I want to document my experience of pregnancy from the very start, but that’s going to have to wait. What’s on my heart right now is this sense of waiting and impending doom, and I feel like maybe that’s more common in pregnant ladies than we might think.
I have Hashimoto’s Thyroiditis, which means my thyroid doesn’t work well. It’s given me a host of issues to deal with over the past few years, but what weighs on me right now is that it increases your risk of miscarriage. When I was first confirmed pregnant, my TSH was 12. In the two times we’ve tested since then it’s dropped to 6 and stayed at 6, which are both bad, high numbers. Everyone wants it to drop under 2.
I’m also low-progesterone (possibly a complication of HT). That means I get a big shot of hormone in my butt cheek twice per week, and I’m also taking daily suppositories. It’s hard not to feel like a science experiment or a medical emergency that might end in heartache any day now.
Spoiler alert: I’m still pregnant right now.
But. The fear that this isn’t going to work out, that I am now 10 weeks and “it’s going to happen or not in the next 2 weeks,” or “it could happen at any time after that” is unbearable sometimes. It makes it hard to “glow,” or to share the news without wanting to cry and give tons of disclaimers. Or do anything much but stare at things and try to reason this out with God.
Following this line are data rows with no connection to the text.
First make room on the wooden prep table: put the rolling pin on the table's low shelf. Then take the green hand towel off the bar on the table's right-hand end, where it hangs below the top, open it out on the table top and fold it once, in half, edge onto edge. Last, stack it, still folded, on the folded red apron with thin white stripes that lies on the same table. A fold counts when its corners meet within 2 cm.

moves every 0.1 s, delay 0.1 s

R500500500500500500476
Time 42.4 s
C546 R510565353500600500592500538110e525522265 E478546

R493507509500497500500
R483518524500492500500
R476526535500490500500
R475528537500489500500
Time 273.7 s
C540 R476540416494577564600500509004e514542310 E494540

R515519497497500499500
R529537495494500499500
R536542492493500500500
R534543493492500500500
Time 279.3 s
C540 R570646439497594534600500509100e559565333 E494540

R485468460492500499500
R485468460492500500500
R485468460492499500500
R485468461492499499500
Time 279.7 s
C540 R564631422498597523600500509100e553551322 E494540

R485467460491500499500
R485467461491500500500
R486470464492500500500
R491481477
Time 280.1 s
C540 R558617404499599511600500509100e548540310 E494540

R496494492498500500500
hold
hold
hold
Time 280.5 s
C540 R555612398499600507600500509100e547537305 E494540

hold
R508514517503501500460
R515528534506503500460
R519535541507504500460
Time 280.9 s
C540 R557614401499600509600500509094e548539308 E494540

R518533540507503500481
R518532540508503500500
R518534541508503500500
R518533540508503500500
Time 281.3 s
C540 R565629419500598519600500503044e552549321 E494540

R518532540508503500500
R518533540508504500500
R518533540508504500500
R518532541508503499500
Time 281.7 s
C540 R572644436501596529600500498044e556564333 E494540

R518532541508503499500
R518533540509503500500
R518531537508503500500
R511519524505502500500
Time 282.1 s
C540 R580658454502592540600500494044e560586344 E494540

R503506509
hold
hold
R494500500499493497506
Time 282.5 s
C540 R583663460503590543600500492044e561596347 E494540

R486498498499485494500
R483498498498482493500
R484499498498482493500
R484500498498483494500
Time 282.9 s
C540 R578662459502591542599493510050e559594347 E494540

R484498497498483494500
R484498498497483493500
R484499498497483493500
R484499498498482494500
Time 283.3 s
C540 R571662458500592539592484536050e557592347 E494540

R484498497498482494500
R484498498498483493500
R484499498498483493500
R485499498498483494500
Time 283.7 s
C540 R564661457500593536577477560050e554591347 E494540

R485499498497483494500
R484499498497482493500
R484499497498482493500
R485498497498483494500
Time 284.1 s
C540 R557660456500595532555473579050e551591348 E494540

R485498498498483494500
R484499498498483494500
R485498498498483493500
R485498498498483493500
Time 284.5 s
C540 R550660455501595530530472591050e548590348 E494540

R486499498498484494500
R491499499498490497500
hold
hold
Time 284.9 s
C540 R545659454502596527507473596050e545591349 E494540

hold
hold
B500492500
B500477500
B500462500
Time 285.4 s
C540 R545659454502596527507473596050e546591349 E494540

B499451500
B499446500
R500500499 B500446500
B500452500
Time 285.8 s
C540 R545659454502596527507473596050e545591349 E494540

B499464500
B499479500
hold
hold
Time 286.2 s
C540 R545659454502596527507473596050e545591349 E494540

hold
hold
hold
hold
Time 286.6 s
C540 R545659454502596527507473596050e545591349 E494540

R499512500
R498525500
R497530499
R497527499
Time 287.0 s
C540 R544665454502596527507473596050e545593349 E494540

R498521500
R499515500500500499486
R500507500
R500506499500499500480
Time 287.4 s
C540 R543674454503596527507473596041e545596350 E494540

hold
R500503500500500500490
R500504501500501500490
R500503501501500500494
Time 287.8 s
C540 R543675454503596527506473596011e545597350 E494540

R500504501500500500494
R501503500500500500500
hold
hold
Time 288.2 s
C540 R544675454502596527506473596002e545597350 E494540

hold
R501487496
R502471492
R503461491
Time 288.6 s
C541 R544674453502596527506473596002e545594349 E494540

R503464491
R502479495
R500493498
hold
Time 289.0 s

It’s also become a spiritual thing that I hope someone can help me with:
- I know God works all things for good
- But the “good” is really, really painful sometimes
- I’m afraid of the “good” that would come from a miscarriage
That’s what’s on my mind when I’m crying on the couch each evening, and what I’m asking the trees and clouds when I amble outside and pretend to get a little sunshine in the morning. When I can’t work, that’s what’s on my mind, too.
(Don’t get me started on work. The freelancer mid-life crisis is in full swing.)
So, yes, another life experience is on its way, fraught with opportunities to “let go and let God,” try to give up control, try to accept that I’m not in control of anything, try to accept that everything that happens will be good. But I feel a little like a traitor or a fake to be terrified of that good and anxious of when it’s going to strike.